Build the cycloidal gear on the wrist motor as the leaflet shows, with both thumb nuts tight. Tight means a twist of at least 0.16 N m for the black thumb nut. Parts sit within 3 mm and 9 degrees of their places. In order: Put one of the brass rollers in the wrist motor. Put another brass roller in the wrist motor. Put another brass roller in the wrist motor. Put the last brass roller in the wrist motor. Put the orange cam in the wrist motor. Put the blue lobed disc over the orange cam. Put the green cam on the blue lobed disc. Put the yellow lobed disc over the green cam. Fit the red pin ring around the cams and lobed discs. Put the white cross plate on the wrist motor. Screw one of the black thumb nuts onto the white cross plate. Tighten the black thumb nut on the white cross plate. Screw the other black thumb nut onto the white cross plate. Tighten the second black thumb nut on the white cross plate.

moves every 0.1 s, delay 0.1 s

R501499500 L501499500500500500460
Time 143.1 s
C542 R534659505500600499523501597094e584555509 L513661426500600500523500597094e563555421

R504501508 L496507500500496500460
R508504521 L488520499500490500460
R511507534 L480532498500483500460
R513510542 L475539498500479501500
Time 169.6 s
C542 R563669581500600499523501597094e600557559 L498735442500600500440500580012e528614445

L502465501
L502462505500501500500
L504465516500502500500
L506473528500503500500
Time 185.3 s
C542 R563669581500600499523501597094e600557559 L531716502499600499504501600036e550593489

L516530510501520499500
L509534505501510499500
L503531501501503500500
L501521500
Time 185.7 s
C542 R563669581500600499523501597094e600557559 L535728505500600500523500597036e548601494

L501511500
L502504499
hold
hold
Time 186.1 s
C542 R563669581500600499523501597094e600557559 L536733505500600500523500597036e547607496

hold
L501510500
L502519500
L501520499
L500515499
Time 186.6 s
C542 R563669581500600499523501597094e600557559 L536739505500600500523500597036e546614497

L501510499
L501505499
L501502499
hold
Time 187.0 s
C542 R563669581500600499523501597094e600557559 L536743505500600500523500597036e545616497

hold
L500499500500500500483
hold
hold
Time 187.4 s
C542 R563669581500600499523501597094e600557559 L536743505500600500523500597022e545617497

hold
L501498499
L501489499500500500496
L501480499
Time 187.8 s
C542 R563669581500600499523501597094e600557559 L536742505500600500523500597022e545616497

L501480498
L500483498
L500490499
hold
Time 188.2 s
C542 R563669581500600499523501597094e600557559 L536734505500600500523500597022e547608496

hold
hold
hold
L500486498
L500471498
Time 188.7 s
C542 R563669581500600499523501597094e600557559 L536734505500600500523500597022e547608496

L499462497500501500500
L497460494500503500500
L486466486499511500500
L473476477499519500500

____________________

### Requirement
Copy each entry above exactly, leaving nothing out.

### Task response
Build the cycloidal gear on the wrist motor as the leaflet shows, with both thumb nuts tight. Tight means a twist of at least 0.16 N m for the black thumb nut. Parts sit within 3 mm and 9 degrees of their places. In order: Put one of the brass rollers in the wrist motor. Put another brass roller in the wrist motor. Put another brass roller in the wrist motor. Put the last brass roller in the wrist motor. Put the orange cam in the wrist motor. Put the blue lobed disc over the orange cam. Put the green cam on the blue lobed disc. Put the yellow lobed disc over the green cam. Fit the red pin ring around the cams and lobed discs. Put the white cross plate on the wrist motor. Screw one of the black thumb nuts onto the white cross plate. Tighten the black thumb nut on the white cross plate. Screw the other black thumb nut onto the white cross plate. Tighten the second black thumb nut on the white cross plate.

moves every 0.1 s, delay 0.1 s

R501499500 L501499500500500500460
Time 143.1 s
C542 R534659505500600499523501597094e584555509 L513661426500600500523500597094e563555421

R504501508 L496507500500496500460
R508504521 L488520499500490500460
R511507534 L480532498500483500460
R513510542 L475539498500479501500
Time 169.6 s
C542 R563669581500600499523501597094e600557559 L498735442500600500440500580012e528614445

L502465501
L502462505500501500500
L504465516500502500500
L506473528500503500500
Time 185.3 s
C542 R563669581500600499523501597094e600557559 L531716502499600499504501600036e550593489

L516530510501520499500
L509534505501510499500
L503531501501503500500
L501521500
Time 185.7 s
C542 R563669581500600499523501597094e600557559 L535728505500600500523500597036e548601494

L501511500
L502504499
hold
hold
Time 186.1 s
C542 R563669581500600499523501597094e600557559 L536733505500600500523500597036e547607496

hold
L501510500
L502519500
L501520499
L500515499
Time 186.6 s
C542 R563669581500600499523501597094e600557559 L536739505500600500523500597036e546614497

L501510499
L501505499
L501502499
hold
Time 187.0 s
C542 R563669581500600499523501597094e600557559 L536743505500600500523500597036e545616497

hold
L500499500500500500483
hold
hold
Time 187.4 s
C542 R563669581500600499523501597094e600557559 L536743505500600500523500597022e545617497

hold
L501498499
L501489499500500500496
L501480499
Time 187.8 s
C542 R563669581500600499523501597094e600557559 L536742505500600500523500597022e545616497

L501480498
L500483498
L500490499
hold
Time 188.2 s
C542 R563669581500600499523501597094e600557559 L536734505500600500523500597022e547608496

hold
hold
hold
L500486498
L500471498
Time 188.7 s
C542 R563669581500600499523501597094e600557559 L536734505500600500523500597022e547608496

L499462497500501500500
L497460494500503500500
L486466486499511500500
L473476477499519500500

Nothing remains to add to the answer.